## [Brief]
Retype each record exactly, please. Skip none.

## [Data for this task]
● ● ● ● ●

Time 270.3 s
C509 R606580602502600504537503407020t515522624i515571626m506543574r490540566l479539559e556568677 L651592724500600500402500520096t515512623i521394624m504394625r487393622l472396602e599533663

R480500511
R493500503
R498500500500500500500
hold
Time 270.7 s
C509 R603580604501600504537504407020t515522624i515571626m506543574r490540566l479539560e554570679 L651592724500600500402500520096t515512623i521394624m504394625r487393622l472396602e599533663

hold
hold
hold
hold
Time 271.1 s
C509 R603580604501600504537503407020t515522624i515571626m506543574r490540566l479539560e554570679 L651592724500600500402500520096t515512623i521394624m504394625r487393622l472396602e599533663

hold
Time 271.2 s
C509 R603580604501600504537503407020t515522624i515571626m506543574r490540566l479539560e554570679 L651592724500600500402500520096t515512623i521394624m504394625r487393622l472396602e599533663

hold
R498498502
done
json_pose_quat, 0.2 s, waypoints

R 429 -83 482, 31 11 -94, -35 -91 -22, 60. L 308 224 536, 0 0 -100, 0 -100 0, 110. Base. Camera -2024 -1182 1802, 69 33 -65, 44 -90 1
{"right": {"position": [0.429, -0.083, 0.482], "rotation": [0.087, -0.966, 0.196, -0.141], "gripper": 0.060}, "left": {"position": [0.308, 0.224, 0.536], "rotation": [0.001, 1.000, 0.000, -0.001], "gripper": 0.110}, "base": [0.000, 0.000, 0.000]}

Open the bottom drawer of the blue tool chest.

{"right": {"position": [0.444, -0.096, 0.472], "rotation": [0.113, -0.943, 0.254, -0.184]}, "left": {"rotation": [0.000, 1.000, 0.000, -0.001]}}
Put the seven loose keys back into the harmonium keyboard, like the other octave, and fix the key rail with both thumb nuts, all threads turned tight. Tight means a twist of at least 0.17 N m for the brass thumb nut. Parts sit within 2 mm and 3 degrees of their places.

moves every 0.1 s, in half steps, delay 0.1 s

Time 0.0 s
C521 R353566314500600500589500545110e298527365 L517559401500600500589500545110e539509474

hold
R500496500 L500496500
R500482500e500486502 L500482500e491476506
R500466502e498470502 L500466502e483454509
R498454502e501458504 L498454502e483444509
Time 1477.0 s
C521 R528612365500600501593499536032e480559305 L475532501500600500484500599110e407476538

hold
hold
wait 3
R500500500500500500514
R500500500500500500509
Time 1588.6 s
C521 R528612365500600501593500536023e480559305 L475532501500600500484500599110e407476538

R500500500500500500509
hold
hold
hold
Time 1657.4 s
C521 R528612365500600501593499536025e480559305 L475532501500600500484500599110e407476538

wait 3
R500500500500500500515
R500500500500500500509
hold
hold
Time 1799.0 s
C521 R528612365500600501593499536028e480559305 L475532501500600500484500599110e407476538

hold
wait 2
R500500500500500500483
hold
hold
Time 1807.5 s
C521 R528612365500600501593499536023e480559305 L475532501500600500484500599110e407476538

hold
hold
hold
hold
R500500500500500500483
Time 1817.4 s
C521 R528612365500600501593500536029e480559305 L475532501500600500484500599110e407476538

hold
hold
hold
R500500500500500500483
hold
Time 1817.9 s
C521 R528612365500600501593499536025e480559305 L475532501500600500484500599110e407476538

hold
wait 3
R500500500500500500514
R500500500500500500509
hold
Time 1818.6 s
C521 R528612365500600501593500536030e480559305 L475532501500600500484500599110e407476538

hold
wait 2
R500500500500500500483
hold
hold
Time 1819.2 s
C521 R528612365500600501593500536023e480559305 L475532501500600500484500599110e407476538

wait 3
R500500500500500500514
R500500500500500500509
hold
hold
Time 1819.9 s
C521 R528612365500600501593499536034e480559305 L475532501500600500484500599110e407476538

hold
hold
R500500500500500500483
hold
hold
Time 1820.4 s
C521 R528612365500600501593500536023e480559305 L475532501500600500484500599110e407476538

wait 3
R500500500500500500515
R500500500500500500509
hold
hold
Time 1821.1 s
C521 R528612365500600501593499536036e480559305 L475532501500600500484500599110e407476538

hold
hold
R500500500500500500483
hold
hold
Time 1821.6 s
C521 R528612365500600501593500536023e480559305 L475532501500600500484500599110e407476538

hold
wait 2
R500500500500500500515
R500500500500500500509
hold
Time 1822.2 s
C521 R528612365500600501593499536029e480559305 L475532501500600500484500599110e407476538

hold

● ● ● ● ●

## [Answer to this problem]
Time 270.3 s
C509 R606580602502600504537503407020t515522624i515571626m506543574r490540566l479539559e556568677 L651592724500600500402500520096t515512623i521394624m504394625r487393622l472396602e599533663

R480500511
R493500503
R498500500500500500500
hold
Time 270.7 s
C509 R603580604501600504537504407020t515522624i515571626m506543574r490540566l479539560e554570679 L651592724500600500402500520096t515512623i521394624m504394625r487393622l472396602e599533663

hold
hold
hold
hold
Time 271.1 s
C509 R603580604501600504537503407020t515522624i515571626m506543574r490540566l479539560e554570679 L651592724500600500402500520096t515512623i521394624m504394625r487393622l472396602e599533663

hold
Time 271.2 s
C509 R603580604501600504537503407020t515522624i515571626m506543574r490540566l479539560e554570679 L651592724500600500402500520096t515512623i521394624m504394625r487393622l472396602e599533663

hold
R498498502
done
json_pose_quat, 0.2 s, waypoints

R 429 -83 482, 31 11 -94, -35 -91 -22, 60. L 308 224 536, 0 0 -100, 0 -100 0, 110. Base. Camera -2024 -1182 1802, 69 33 -65, 44 -90 1
{"right": {"position": [0.429, -0.083, 0.482], "rotation": [0.087, -0.966, 0.196, -0.141], "gripper": 0.060}, "left": {"position": [0.308, 0.224, 0.536], "rotation": [0.001, 1.000, 0.000, -0.001], "gripper": 0.110}, "base": [0.000, 0.000, 0.000]}

Open the bottom drawer of the blue tool chest.

{"right": {"position": [0.444, -0.096, 0.472], "rotation": [0.113, -0.943, 0.254, -0.184]}, "left": {"rotation": [0.000, 1.000, 0.000, -0.001]}}
Put the seven loose keys back into the harmonium keyboard, like the other octave, and fix the key rail with both thumb nuts, all threads turned tight. Tight means a twist of at least 0.17 N m for the brass thumb nut. Parts sit within 2 mm and 3 degrees of their places.

moves every 0.1 s, in half steps, delay 0.1 s

Time 0.0 s
C521 R353566314500600500589500545110e298527365 L517559401500600500589500545110e539509474

hold
R500496500 L500496500
R500482500e500486502 L500482500e491476506
R500466502e498470502 L500466502e483454509
R498454502e501458504 L498454502e483444509
Time 1477.0 s
C521 R528612365500600501593499536032e480559305 L475532501500600500484500599110e407476538

hold
hold
wait 3
R500500500500500500514
R500500500500500500509
Time 1588.6 s
C521 R528612365500600501593500536023e480559305 L475532501500600500484500599110e407476538

R500500500500500500509
hold
hold
hold
Time 1657.4 s
C521 R528612365500600501593499536025e480559305 L475532501500600500484500599110e407476538

wait 3
R500500500500500500515
R500500500500500500509
hold
hold
Time 1799.0 s
C521 R528612365500600501593499536028e480559305 L475532501500600500484500599110e407476538

hold
wait 2
R500500500500500500483
hold
hold
Time 1807.5 s
C521 R528612365500600501593499536023e480559305 L475532501500600500484500599110e407476538

hold
hold
hold
hold
R500500500500500500483
Time 1817.4 s
C521 R528612365500600501593500536029e480559305 L475532501500600500484500599110e407476538

hold
hold
hold
R500500500500500500483
hold
Time 1817.9 s
C521 R528612365500600501593499536025e480559305 L475532501500600500484500599110e407476538

hold
wait 3
R500500500500500500514
R500500500500500500509
hold
Time 1818.6 s
C521 R528612365500600501593500536030e480559305 L475532501500600500484500599110e407476538

hold
wait 2
R500500500500500500483
hold
hold
Time 1819.2 s
C521 R528612365500600501593500536023e480559305 L475532501500600500484500599110e407476538

wait 3
R500500500500500500514
R500500500500500500509
hold
hold
Time 1819.9 s
C521 R528612365500600501593499536034e480559305 L475532501500600500484500599110e407476538

hold
hold
R500500500500500500483
hold
hold
Time 1820.4 s
C521 R528612365500600501593500536023e480559305 L475532501500600500484500599110e407476538

wait 3
R500500500500500500515
R500500500500500500509
hold
hold
Time 1821.1 s
C521 R528612365500600501593499536036e480559305 L475532501500600500484500599110e407476538

hold
hold
R500500500500500500483
hold
hold
Time 1821.6 s
C521 R528612365500600501593500536023e480559305 L475532501500600500484500599110e407476538

hold
wait 2
R500500500500500500515
R500500500500500500509
hold
Time 1822.2 s
C521 R528612365500600501593499536029e480559305 L475532501500600500484500599110e407476538

hold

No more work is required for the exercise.